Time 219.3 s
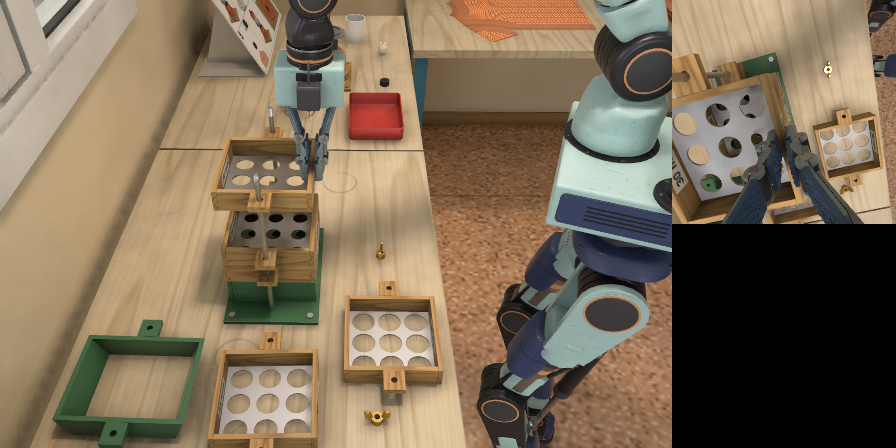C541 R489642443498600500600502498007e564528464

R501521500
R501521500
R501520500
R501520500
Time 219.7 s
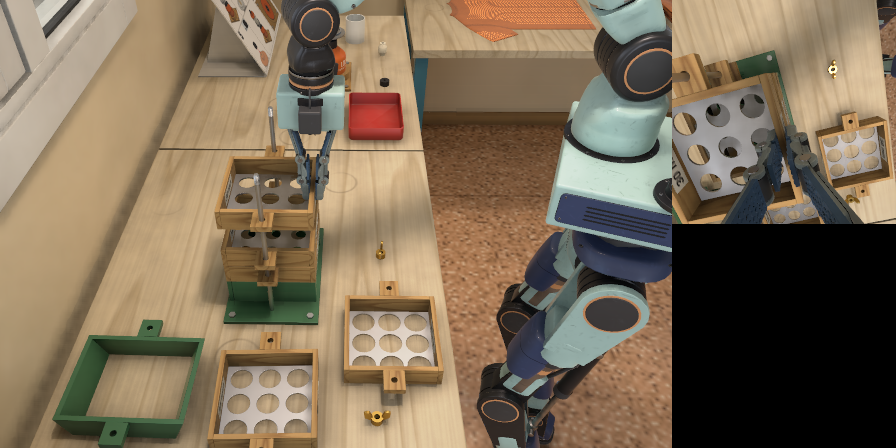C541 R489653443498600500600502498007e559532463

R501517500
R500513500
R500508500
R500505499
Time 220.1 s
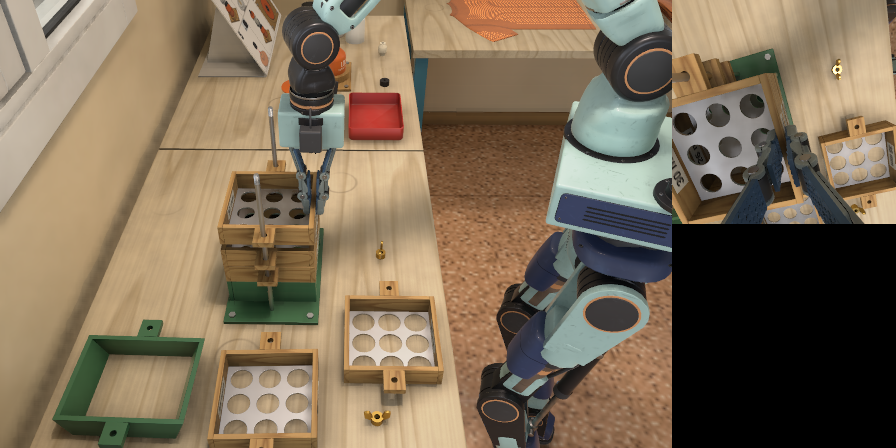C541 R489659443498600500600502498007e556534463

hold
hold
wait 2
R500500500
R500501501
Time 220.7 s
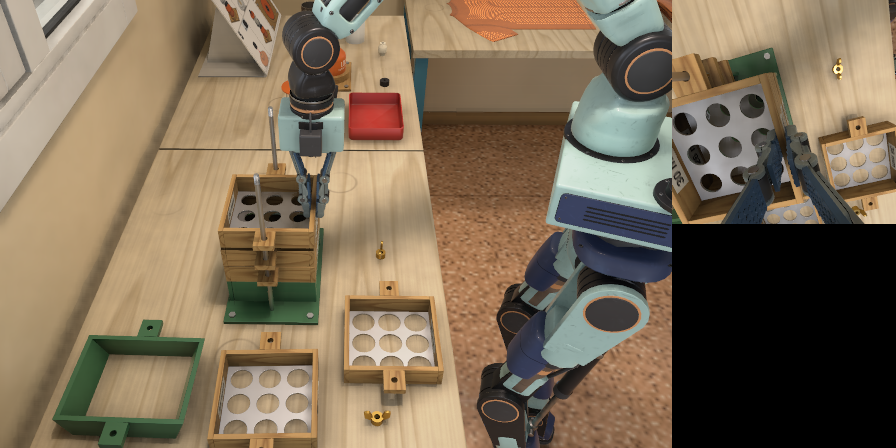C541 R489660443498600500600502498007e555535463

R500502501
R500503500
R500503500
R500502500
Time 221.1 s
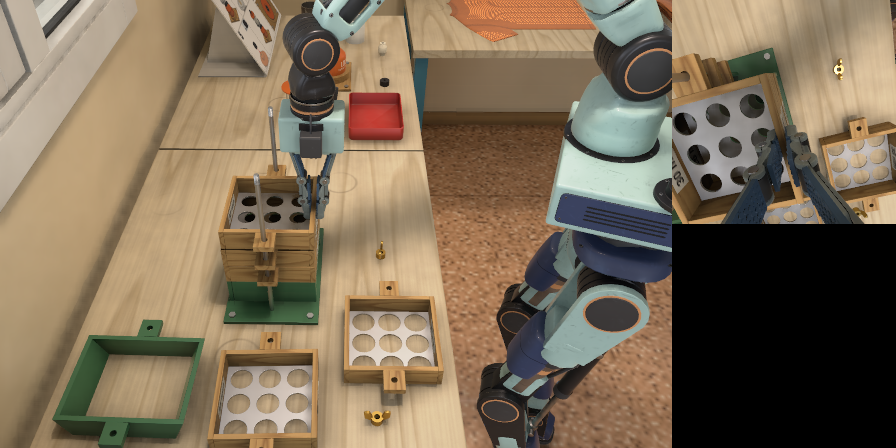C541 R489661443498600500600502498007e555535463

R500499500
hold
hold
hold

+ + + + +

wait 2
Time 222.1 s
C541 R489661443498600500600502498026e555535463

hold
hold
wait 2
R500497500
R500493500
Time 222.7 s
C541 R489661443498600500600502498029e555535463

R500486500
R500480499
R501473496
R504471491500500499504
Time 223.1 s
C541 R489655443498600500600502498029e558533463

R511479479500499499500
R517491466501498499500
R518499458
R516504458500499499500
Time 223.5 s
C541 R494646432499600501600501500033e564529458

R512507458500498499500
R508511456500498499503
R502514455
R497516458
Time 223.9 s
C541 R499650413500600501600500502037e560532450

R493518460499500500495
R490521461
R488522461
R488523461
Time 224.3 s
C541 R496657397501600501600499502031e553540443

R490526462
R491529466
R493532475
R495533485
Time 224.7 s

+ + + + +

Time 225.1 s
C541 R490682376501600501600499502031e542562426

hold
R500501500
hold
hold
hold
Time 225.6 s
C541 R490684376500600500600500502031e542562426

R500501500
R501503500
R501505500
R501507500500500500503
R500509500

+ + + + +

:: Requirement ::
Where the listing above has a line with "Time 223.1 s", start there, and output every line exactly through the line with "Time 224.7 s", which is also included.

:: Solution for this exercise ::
Time 223.1 s
C541 R489655443498600500600502498029e558533463

R511479479500499499500
R517491466501498499500
R518499458
R516504458500499499500
Time 223.5 s
C541 R494646432499600501600501500033e564529458

R512507458500498499500
R508511456500498499503
R502514455
R497516458
Time 223.9 s
C541 R499650413500600501600500502037e560532450

R493518460499500500495
R490521461
R488522461
R488523461
Time 224.3 s
C541 R496657397501600501600499502031e553540443

R490526462
R491529466
R493532475
R495533485
Time 224.7 s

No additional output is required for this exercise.